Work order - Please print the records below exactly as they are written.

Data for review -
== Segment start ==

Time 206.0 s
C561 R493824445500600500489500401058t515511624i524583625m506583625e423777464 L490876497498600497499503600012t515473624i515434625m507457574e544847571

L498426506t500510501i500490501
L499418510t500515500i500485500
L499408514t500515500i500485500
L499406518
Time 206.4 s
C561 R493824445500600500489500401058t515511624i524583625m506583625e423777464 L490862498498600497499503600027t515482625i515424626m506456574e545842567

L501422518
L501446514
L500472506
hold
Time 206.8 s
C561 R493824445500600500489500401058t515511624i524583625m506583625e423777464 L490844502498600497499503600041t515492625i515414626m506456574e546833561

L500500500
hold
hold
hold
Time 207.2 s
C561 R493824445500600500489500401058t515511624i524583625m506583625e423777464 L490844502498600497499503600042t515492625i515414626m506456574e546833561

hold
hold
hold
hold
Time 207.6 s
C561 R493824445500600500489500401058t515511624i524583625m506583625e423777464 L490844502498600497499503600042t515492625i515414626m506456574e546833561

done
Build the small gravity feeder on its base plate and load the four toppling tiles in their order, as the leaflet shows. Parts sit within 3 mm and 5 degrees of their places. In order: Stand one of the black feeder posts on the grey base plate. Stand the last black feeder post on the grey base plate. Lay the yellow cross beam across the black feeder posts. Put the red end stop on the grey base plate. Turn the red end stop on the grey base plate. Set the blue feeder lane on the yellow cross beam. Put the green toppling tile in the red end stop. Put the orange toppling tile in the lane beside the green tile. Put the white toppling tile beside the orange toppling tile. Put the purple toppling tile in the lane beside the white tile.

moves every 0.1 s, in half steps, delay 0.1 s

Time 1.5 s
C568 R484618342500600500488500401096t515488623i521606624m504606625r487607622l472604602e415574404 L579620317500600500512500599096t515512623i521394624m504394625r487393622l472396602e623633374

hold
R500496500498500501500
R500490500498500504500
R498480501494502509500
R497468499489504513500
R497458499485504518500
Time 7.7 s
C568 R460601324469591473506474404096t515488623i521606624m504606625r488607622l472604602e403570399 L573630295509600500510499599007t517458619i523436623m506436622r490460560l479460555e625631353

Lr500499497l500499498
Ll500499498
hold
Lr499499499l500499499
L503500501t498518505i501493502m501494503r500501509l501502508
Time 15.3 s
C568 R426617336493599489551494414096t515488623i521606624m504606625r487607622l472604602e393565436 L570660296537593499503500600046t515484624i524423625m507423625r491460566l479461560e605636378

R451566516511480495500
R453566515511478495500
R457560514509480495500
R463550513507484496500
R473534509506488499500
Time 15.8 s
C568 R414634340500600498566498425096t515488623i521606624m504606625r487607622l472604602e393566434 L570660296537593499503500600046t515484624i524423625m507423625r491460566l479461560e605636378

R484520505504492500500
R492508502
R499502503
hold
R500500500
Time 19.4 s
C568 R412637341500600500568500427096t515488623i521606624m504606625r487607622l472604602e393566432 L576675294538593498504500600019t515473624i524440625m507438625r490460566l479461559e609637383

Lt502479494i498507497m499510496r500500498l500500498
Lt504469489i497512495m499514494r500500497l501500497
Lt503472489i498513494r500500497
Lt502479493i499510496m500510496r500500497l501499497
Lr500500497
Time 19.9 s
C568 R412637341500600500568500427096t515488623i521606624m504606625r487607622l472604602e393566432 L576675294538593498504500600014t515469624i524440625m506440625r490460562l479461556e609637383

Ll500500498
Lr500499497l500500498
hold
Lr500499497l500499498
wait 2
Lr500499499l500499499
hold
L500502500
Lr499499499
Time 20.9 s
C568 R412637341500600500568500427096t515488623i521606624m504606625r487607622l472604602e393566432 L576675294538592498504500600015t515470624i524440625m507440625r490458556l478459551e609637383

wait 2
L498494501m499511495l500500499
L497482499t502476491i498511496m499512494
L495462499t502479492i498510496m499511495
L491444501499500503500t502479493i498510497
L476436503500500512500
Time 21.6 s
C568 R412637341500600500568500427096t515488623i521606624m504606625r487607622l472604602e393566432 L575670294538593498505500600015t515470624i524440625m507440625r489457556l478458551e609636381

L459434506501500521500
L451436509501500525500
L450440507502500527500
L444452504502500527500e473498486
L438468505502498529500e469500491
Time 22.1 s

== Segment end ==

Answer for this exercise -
Time 206.0 s
C561 R493824445500600500489500401058t515511624i524583625m506583625e423777464 L490876497498600497499503600012t515473624i515434625m507457574e544847571

L498426506t500510501i500490501
L499418510t500515500i500485500
L499408514t500515500i500485500
L499406518
Time 206.4 s
C561 R493824445500600500489500401058t515511624i524583625m506583625e423777464 L490862498498600497499503600027t515482625i515424626m506456574e545842567

L501422518
L501446514
L500472506
hold
Time 206.8 s
C561 R493824445500600500489500401058t515511624i524583625m506583625e423777464 L490844502498600497499503600041t515492625i515414626m506456574e546833561

L500500500
hold
hold
hold
Time 207.2 s
C561 R493824445500600500489500401058t515511624i524583625m506583625e423777464 L490844502498600497499503600042t515492625i515414626m506456574e546833561

hold
hold
hold
hold
Time 207.6 s
C561 R493824445500600500489500401058t515511624i524583625m506583625e423777464 L490844502498600497499503600042t515492625i515414626m506456574e546833561

done
Build the small gravity feeder on its base plate and load the four toppling tiles in their order, as the leaflet shows. Parts sit within 3 mm and 5 degrees of their places. In order: Stand one of the black feeder posts on the grey base plate. Stand the last black feeder post on the grey base plate. Lay the yellow cross beam across the black feeder posts. Put the red end stop on the grey base plate. Turn the red end stop on the grey base plate. Set the blue feeder lane on the yellow cross beam. Put the green toppling tile in the red end stop. Put the orange toppling tile in the lane beside the green tile. Put the white toppling tile beside the orange toppling tile. Put the purple toppling tile in the lane beside the white tile.

moves every 0.1 s, in half steps, delay 0.1 s

Time 1.5 s
C568 R484618342500600500488500401096t515488623i521606624m504606625r487607622l472604602e415574404 L579620317500600500512500599096t515512623i521394624m504394625r487393622l472396602e623633374

hold
R500496500498500501500
R500490500498500504500
R498480501494502509500
R497468499489504513500
R497458499485504518500
Time 7.7 s
C568 R460601324469591473506474404096t515488623i521606624m504606625r488607622l472604602e403570399 L573630295509600500510499599007t517458619i523436623m506436622r490460560l479460555e625631353

Lr500499497l500499498
Ll500499498
hold
Lr499499499l500499499
L503500501t498518505i501493502m501494503r500501509l501502508
Time 15.3 s
C568 R426617336493599489551494414096t515488623i521606624m504606625r487607622l472604602e393565436 L570660296537593499503500600046t515484624i524423625m507423625r491460566l479461560e605636378

R451566516511480495500
R453566515511478495500
R457560514509480495500
R463550513507484496500
R473534509506488499500
Time 15.8 s
C568 R414634340500600498566498425096t515488623i521606624m504606625r487607622l472604602e393566434 L570660296537593499503500600046t515484624i524423625m507423625r491460566l479461560e605636378

R484520505504492500500
R492508502
R499502503
hold
R500500500
Time 19.4 s
C568 R412637341500600500568500427096t515488623i521606624m504606625r487607622l472604602e393566432 L576675294538593498504500600019t515473624i524440625m507438625r490460566l479461559e609637383

Lt502479494i498507497m499510496r500500498l500500498
Lt504469489i497512495m499514494r500500497l501500497
Lt503472489i498513494r500500497
Lt502479493i499510496m500510496r500500497l501499497
Lr500500497
Time 19.9 s
C568 R412637341500600500568500427096t515488623i521606624m504606625r487607622l472604602e393566432 L576675294538593498504500600014t515469624i524440625m506440625r490460562l479461556e609637383

Ll500500498
Lr500499497l500500498
hold
Lr500499497l500499498
wait 2
Lr500499499l500499499
hold
L500502500
Lr499499499
Time 20.9 s
C568 R412637341500600500568500427096t515488623i521606624m504606625r487607622l472604602e393566432 L576675294538592498504500600015t515470624i524440625m507440625r490458556l478459551e609637383

wait 2
L498494501m499511495l500500499
L497482499t502476491i498511496m499512494
L495462499t502479492i498510496m499511495
L491444501499500503500t502479493i498510497
L476436503500500512500
Time 21.6 s
C568 R412637341500600500568500427096t515488623i521606624m504606625r487607622l472604602e393566432 L575670294538593498505500600015t515470624i524440625m507440625r489457556l478458551e609636381

L459434506501500521500
L451436509501500525500
L450440507502500527500
L444452504502500527500e473498486
L438468505502498529500e469500491
Time 22.1 s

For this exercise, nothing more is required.